[Vm-dev] the purpose of CI

Tim Felgentreff timfelgentreff at gmail.com
Sun Jun 4 08:56:29 UTC 2017


Ben and Eliot, just in case you missed Jacobs answer to the git pull -a
question (which you both seem to be confused about)

On Fri, 2 Jun 2017 at 10:00 Jakob Reschke <jakob.reschke at student.hpi.de>
wrote:

>
> 2017-06-02 1:36 GMT+02:00 Eliot Miranda <eliot.miranda at gmail.com>:
> >
> ...
> >
> > The commit is related to a graph of previous commits, right?  So a branch
> > implies a distinct set of commits, right?  When one merges from a branch,
> > the commits on the branch don't get added to the target into which one
> > merges do they  Isn't that the difference between pull and pull -a, that
> > the former just pulls commits on a single branch while pull -a p;pulls
> > commits on all branches?
>
> Git commits refer to their parent commits (merge commits have more
> than one parent), but do not store on which branch(es) they are or
> were on. Since a branch is just a reference (to a commit), you may
> talk about the commits that are reachable from a branch (it is what
> you get from "git log branchname"). But this set almost always
> overlaps with that of other branches because of all the common
> ancestor commits.
>
> Merging a branch adds an additional parent to the to-be-created merge
> commit. Thus, the commits from the merged branch become reachable from
> the branch into which you are merging. So, in a way, they do get added
> to the merge target.
>
> pull -a does not "pull on all branches" and does not usually affect
> the result of the merge at all. "git pull <remote> <branch>"
> essentially means "git fetch <remote> <branch>", which writes the
> fetched commits to a temporary reference called FETCH_HEAD, followed
> by "git merge FETCH_HEAD". The -a stands for --append, is an option
> for the fetch, and means that instead of overwriting what is in
> .git/FETCH_HEAD, append the newly fetched commits there.

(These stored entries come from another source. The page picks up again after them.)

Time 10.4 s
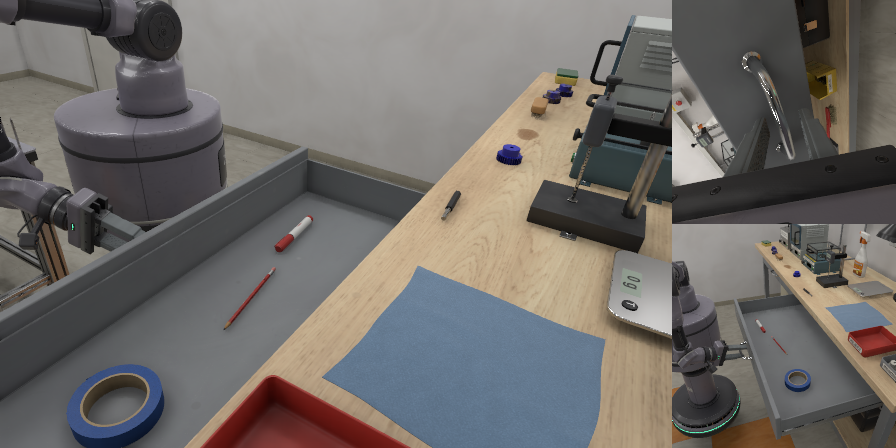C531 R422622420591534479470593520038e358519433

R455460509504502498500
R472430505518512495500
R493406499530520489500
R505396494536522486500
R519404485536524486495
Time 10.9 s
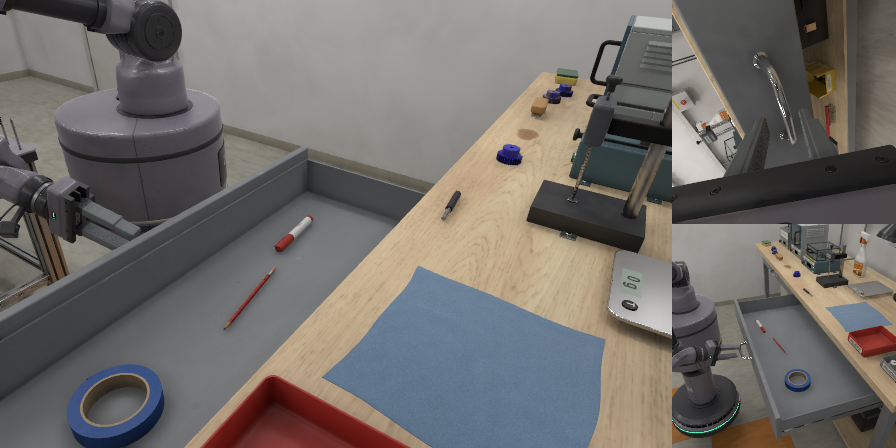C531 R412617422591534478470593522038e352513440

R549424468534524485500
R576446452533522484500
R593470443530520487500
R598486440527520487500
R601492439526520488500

But "git
> merge FETCH_HEAD" will only use the top commit from that file anyway,
> so this is kind of pointless for pull. In fact, it might lead to
> merging the wrong branch or not merging anything at all because the
> latest fetched commit with -a goes to the end of FETCH_HEAD, not the
> top.
>
> But even if it meant to "pull commits on all branches", why would that
> be useful? When you work and pull on branch/feature X, why would you
> want to invoke a merge on an unrelated branch/feature Y?
>
> If you wanted to merge more than one upstream branch into your current
> branch, you would have to name them all when pulling:
>
>    git pull origin branch1 branch2 ...
>
> ...which attempts a merge with (1 + number of unmerged upstream
> branches named on the command line) parent commits.